Commentary: Sign Of An Apocalypse In Private Equity?

The notion of a Microsoft buyout may signal a market gone batty

Could Microsoft (MSFT ) be bought out? That's precisely what the Financial Times of London recently called for. A consortium of private equity firms, the FT wrote, could cobble together the $288 billion needed -- nearly nine times more than the largest deal ever made. Why dare? "In truth," wrote the FT, "Microsoft would be worth more off the [public] market than on it."

The fact that anyone is talking seriously about such a colossal deal might in itself signify the high-

water mark of the private-equity boom. To consider Microsoft buyout bait is to believe that no target is too big. After all, money was no object when Bain Capital, Kohlberg Kravis Roberts, and Merrill Lynch Global Private Equity (MER ), among others, recently pulled off a $33 billion deal for hospital operator HCA (HCA ), eclipsing the size of the 1989 RJR Nabisco Holdings buyout. What's another quarter-trillion bucks among friends?

The idea of privatization is rooted in valid frustrations. A maturing Microsoft has been a lazy steward of its capital structure, which, with at least $34 billion in cash and not a dime of debt, is lopsided and has been for years. That was fine when the stock was soaring. But Microsoft shares have round-tripped back to the price at which they traded this time eight years ago, despite the company tripling earnings per share and, since 2004, paying dividends in excess of $39 billion. Management also failed to capitalize on an incredibly cheap debt market to bolster shareholder returns.

The go-private camp makes a fair point when it argues that buyout firms could probably trim enough fat from Mister Softee to make their enormous investment profitable. "In theory, someone could 'cash-cow' it and cut expenses to make it work," agrees L. Alan Davis, an analyst with Lake Oswego (Ore.) investment bank D.A. Davidson & Co.

But practically speaking, it's not going to happen. "Snakes on a Plane will win a best picture Oscar before Microsoft gets acquired by LBO firms," sniffed Daniel Primack, editor of PE Week Wire, a daily private-equity e-mail newsletter.

For starters, the FT plan assumes Microsoft management is ready to raise the white flag, when in fact it's still keen to invest billions more to take on rivals like Google Inc. (GOOG ).
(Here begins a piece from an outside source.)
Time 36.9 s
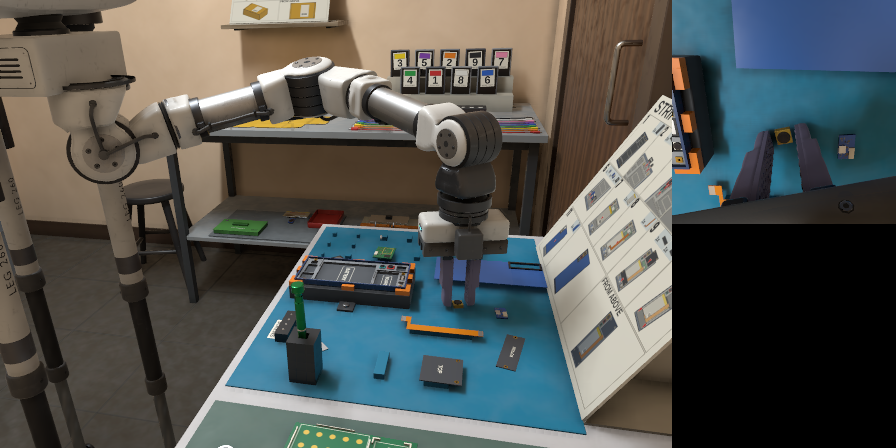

Going private would mean gutting billions from research and development and paring thousands of employees just to service the new debt, starving the pipeline of new products (and by extension, squeezing future profits).

The equity portion of a Microsoft megabuyout would have to be at least $30 billion and more like $50 billion or $80 billion. It would be a stretch for 15 shops even to come up with, say, $4 billion apiece (a prohibitively large chunk of even the leading buyout funds), much less join together in harmony. And even if they somehow scared up $80 billion, $200 billion or so in debt would still have to be financed on daredevil terms. "In software," says A.G. Edwards & Sons Inc. analyst Yun Kim, "that kind of leverage just isn't done."

There is, of course, another way -- one that also has the benefit of being rooted in reality: privatization lite. Microsoft could devote much more of its free cash to share buybacks and fatter dividends (which the LBO guys would surely pay themselves anyway). Investors seem to like this notion. Most refused to cash in their shares at the high end of Microsoft's recent tender offer, holding out for a higher price. The stock has gained 20% since June. Microsoft upped the ante by jacking up its buyback plan by more than $16 billion, to $36.2 billion.

Not enough juice? Then it could take out a slug of debt to absorb even more of its shares outstanding. It's conceivable that Microsoft could safely reabsorb a quarter of its share count, all told. Reclaim those stock certificates, and each remaining holder has a fatter claim on earnings that stand to pick up over time. While that solution might not be a $288 billion LBO-zilla, it's the kind of results-oriented deal that the Brits might hoist a pint to.